Right about now, I bet your little voice is saying something like “But, you don’t understand, I NEED these customers! They buy stuff and that’s revenue. Since when was revenue a bad thing?”
When you take on customers that cause your people to run around doing extra things that weren’t originally designed into the process – this is costing you money. The unfortunate thing is that it’s often invisible in the accounting. Instead, it often shows up in the form of the quiz I used to start this article.
Here are three painless ways to identify your ideal customers:
- Look through your customer list and simply start marking the customers you like working with. Don’t think too hard about it, just use your gut. Now head down to accounting and ask them to run a report which sorts your customers in descending order of sales based on 1)margin 2) revenue. Just for kicks get that report over the last three years. Now compare the list you created to the margin report. Pick and choose the customers with the highest margins that you like to work with. Now start profiling them. What do they have in common?
- Create a list of ideal client behaviors and qualifications (based on the work you did above).
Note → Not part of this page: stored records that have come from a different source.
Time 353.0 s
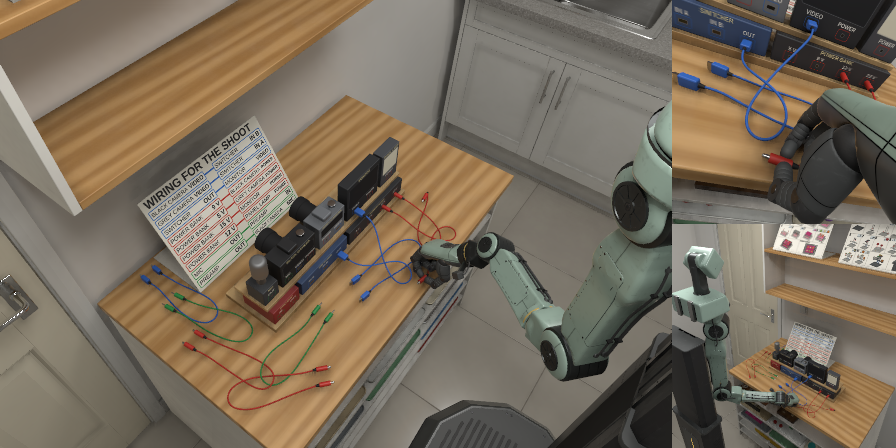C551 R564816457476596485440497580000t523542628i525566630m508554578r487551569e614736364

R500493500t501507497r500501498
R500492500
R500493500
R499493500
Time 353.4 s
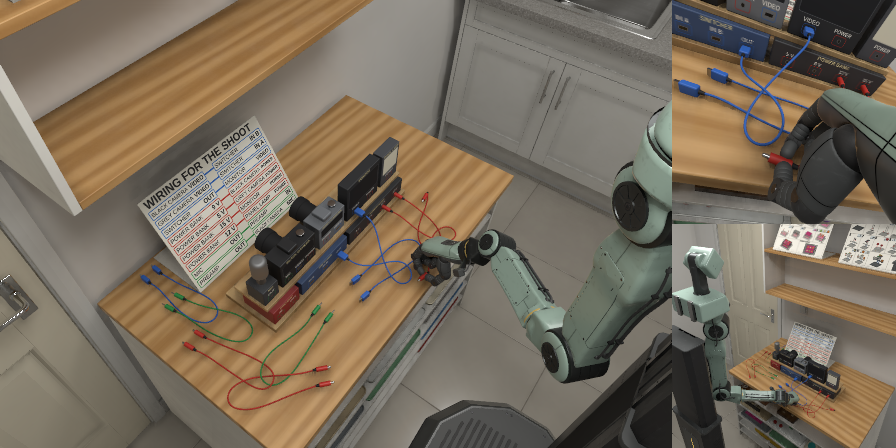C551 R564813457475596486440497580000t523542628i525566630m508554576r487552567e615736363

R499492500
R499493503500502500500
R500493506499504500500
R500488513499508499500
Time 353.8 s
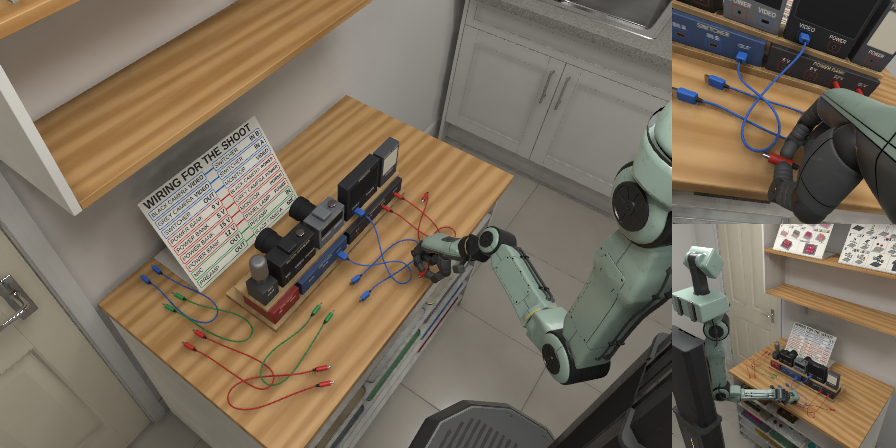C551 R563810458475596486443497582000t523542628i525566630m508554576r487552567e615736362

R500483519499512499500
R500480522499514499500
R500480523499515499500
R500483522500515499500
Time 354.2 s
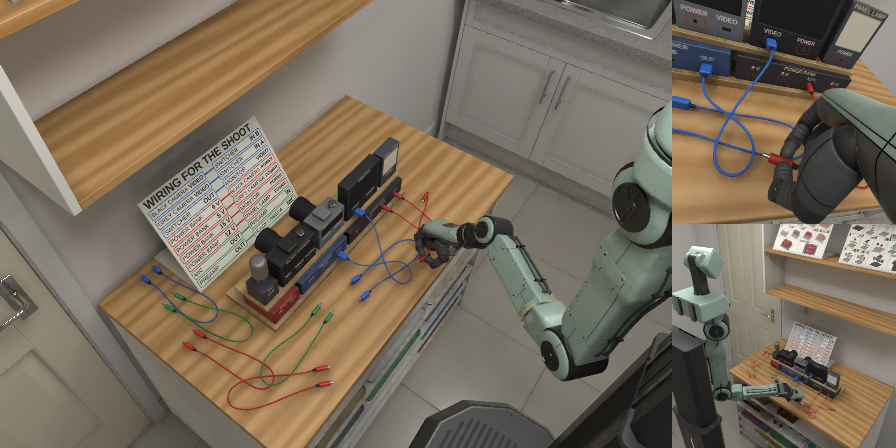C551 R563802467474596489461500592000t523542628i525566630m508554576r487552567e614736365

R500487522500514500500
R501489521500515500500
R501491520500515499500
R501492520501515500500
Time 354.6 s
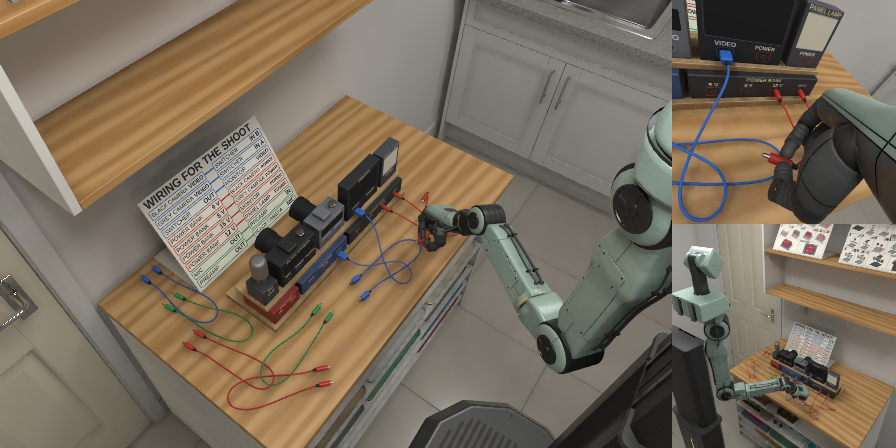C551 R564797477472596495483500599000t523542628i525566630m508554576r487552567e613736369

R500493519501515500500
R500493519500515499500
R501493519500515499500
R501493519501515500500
Make sure you also understand what it is about this list that makes it ideal. For example, Does the client have less than 5 locations in the region? (Yes/No) Our ideal client has less than 5 locations in a 150 mile radius. This allows is to service them within 24 hours.
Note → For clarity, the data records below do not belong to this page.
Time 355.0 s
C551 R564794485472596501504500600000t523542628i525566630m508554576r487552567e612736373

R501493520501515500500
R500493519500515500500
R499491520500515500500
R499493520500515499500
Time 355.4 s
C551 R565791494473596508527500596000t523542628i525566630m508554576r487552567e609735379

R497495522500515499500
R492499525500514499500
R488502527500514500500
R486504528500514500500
- Include “ideal client characteristics” as part of your segmentation and customer satisfaction feedback process. Once you’ve decided on your ideal customer characteristics you have to be sure that your customer satisfaction process measures your ability to deliver. Once you’ve committed to an ideal customer, you have to have stellar performance. Measure it and act on the results.
Don’t look at this process as turning customers away, instead look at it as freeing up space for more ideal customers. These ideal customers are easy to work with, they value what you offer in exactly the way it was designed. They are loyal. They don’t complain about price and that makes them profitable. Why wouldn’t you want more of that?